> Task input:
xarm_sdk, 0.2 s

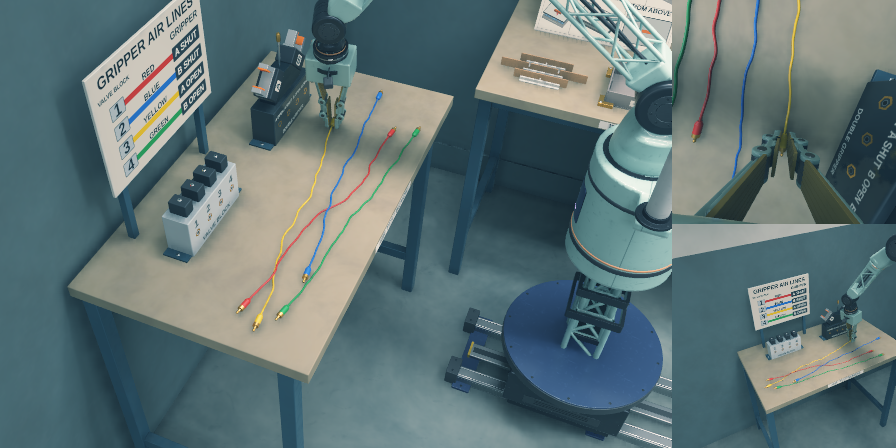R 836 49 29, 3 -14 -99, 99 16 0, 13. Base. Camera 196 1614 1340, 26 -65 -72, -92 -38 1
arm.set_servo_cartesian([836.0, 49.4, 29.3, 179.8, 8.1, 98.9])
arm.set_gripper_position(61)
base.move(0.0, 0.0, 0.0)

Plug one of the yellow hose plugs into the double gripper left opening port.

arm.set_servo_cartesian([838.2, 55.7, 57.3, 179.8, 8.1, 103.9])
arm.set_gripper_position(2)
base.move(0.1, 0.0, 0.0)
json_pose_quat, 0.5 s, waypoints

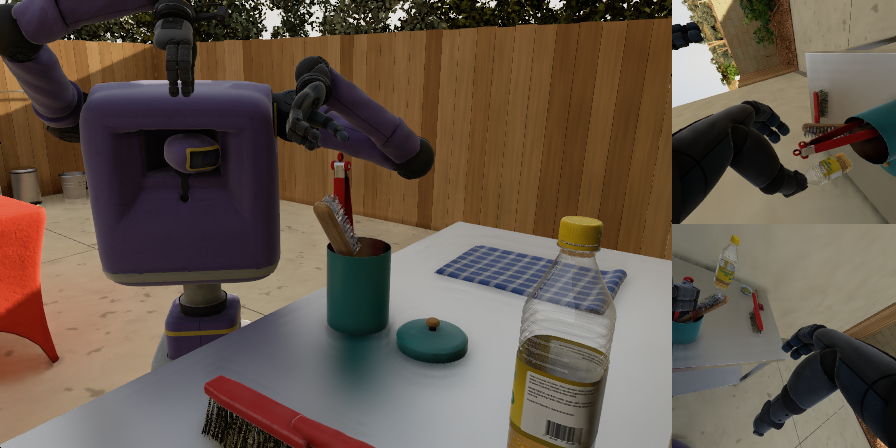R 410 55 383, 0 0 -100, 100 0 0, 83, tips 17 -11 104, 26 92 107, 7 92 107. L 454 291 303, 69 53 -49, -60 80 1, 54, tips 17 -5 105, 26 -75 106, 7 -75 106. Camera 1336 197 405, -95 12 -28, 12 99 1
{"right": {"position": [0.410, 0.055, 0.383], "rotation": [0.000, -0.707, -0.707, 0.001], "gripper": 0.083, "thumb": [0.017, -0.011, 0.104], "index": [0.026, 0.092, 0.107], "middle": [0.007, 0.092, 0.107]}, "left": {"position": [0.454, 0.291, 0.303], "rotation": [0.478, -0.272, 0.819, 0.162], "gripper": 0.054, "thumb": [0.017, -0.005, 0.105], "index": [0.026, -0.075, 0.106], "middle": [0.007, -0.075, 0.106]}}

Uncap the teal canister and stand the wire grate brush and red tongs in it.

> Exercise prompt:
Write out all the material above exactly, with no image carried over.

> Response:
xarm_sdk, 0.2 s

R 836 49 29, 3 -14 -99, 99 16 0, 13. Base. Camera 196 1614 1340, 26 -65 -72, -92 -38 1
arm.set_servo_cartesian([836.0, 49.4, 29.3, 179.8, 8.1, 98.9])
arm.set_gripper_position(61)
base.move(0.0, 0.0, 0.0)

Plug one of the yellow hose plugs into the double gripper left opening port.

arm.set_servo_cartesian([838.2, 55.7, 57.3, 179.8, 8.1, 103.9])
arm.set_gripper_position(2)
base.move(0.1, 0.0, 0.0)
json_pose_quat, 0.5 s, waypoints

R 410 55 383, 0 0 -100, 100 0 0, 83, tips 17 -11 104, 26 92 107, 7 92 107. L 454 291 303, 69 53 -49, -60 80 1, 54, tips 17 -5 105, 26 -75 106, 7 -75 106. Camera 1336 197 405, -95 12 -28, 12 99 1
{"right": {"position": [0.410, 0.055, 0.383], "rotation": [0.000, -0.707, -0.707, 0.001], "gripper": 0.083, "thumb": [0.017, -0.011, 0.104], "index": [0.026, 0.092, 0.107], "middle": [0.007, 0.092, 0.107]}, "left": {"position": [0.454, 0.291, 0.303], "rotation": [0.478, -0.272, 0.819, 0.162], "gripper": 0.054, "thumb": [0.017, -0.005, 0.105], "index": [0.026, -0.075, 0.106], "middle": [0.007, -0.075, 0.106]}}

Uncap the teal canister and stand the wire grate brush and red tongs in it.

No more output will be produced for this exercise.